I keep coming back to physics first principles:
I imagine having solar on cars as a way to increase general energy flexibility in transportation, and as an offset to energy use and land use. But, in the above exact calculation, that person with only a 15 mile commute to work would actually no longer need any additional energy for their commute during summer. Whenever they plugged in at home, it would unnecessarily use shore power (home solar, utility power) to give insurance that they will have more SOC after work or to make up for extra trips; they certainly don't need it to get to work or get home in regular commute. During winter, the driver would have to plug in more often.
When do I think the costs will drop to reasonable? After all the above has been completed and more time passes during which more R&D continues, something that could be done by selling less cost efficient systems to the types of people who used to buy Roadster, Model S and Model X. So, I'd say about another 3 - 15 years from above, so about 6 - 30 years from today (plus pause time) before this is cost reasonable. That's within our lifetimes, if pause time is assumed to be low (and, at the extreme optimism end of the scale, is before Trump is out of office). Put another way, if no pauses are taken, by the time we have a colony on Mars.

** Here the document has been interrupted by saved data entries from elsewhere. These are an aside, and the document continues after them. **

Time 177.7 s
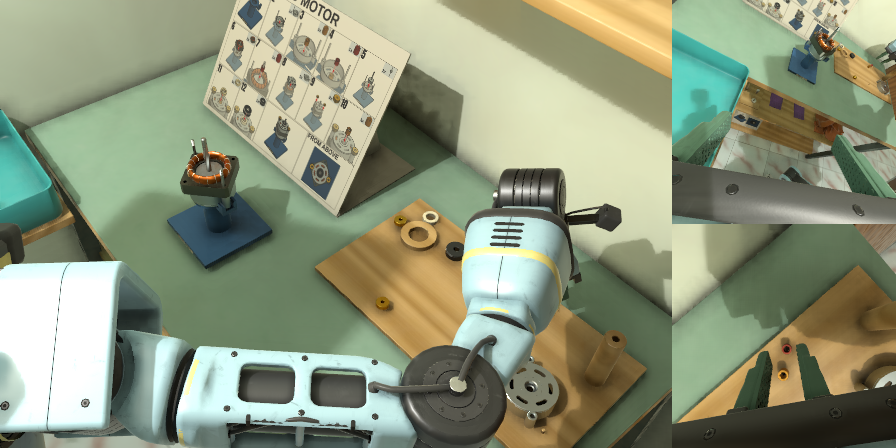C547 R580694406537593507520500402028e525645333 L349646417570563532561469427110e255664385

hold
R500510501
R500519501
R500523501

Good calculations of the theoretical maximum, but everything would have to be optimal for you do see anywhere near these numbers and there are some other factors. If the entire surface of the car was used, there would be a good portion of the car surface that was not generating energy at any point in the day. The only portion of the car that would get sunlight most of the day would be the top, one side of the car would be mostly in shade for half the day. Additionally the car would have to be clean all the time and this optimum would only be achievable on the sunniest days.
Ultimately it would probably be more efficient and practical for the employer to put a solar roof over the parking area at work and offer DC chargers for EVs. The charging efficiency will be better when the car is charged directly from DC coming off the solar panels, but the roof being flat instead of curved like a car body will have a more efficient angle with the sun. The area directly over each parking spot can probably generate more power than a car in that spot could ever generate.
With a stationary installation, there is less need to miniaturize equipment, the cars don't have extra weight from the solar equipment, and any extra energy generated can be stored for later use or put back on the grid. On the weekend when there are few if any cars charging, the power generated could be stored in a stationary battery array for charging up cars during the week.
A small solar panel on a car does have some use. It can be used to offset vampire loss sitting in the parking lot during the day, or if parked at the airport while you're on a trip, to ensure your battery isn't drained when you get back. Another use could be to run the A/C to keep the car a more comfortable temperature during the summer. This would be useful for someone who is running errands with their dog or just someone who wants to get into a nice cool car on a summer's afternoon after a long day at work.
The energy needed to compensate for vampire losses and running the A/C especially for only a part of an hour is a much easier problem to solve than actually getting enough energy to drive the car. You came up with 368Wh/Mi as the average for Tesla owners. I note that's an early number and my number is around 310 Wh.Mi with my 90D, but I haven't been through a winter with it yet either.
Assume 333 Wh/Mi for convenience, that's 1 KWh for every three miles driven. The average US household uses about 11 KWH a day. That's enough energy to drive only 33 miles. The power needed to move a car is pretty large compared to other uses for electricity. Running systems while the car is sitting idle is not that difficult, actually getting much power to drive the car from solar built into the car is probably never going to be as practical as plugging the car into a stationary solar installation.
If solar powered parking lots become common, it has the added advantage that finding a shady spot to keep your car cooler on a summer's day will be a lot easier and charging up your car whenever you park will be possible.
Yes I think development is possible, like stacking 10 thin layers of solar cells on top of each other to get out more energy per area?
Only the top layer will work. The components that actually absorb the sunlight are opaque, so the lower layers would be shaded by the top layer.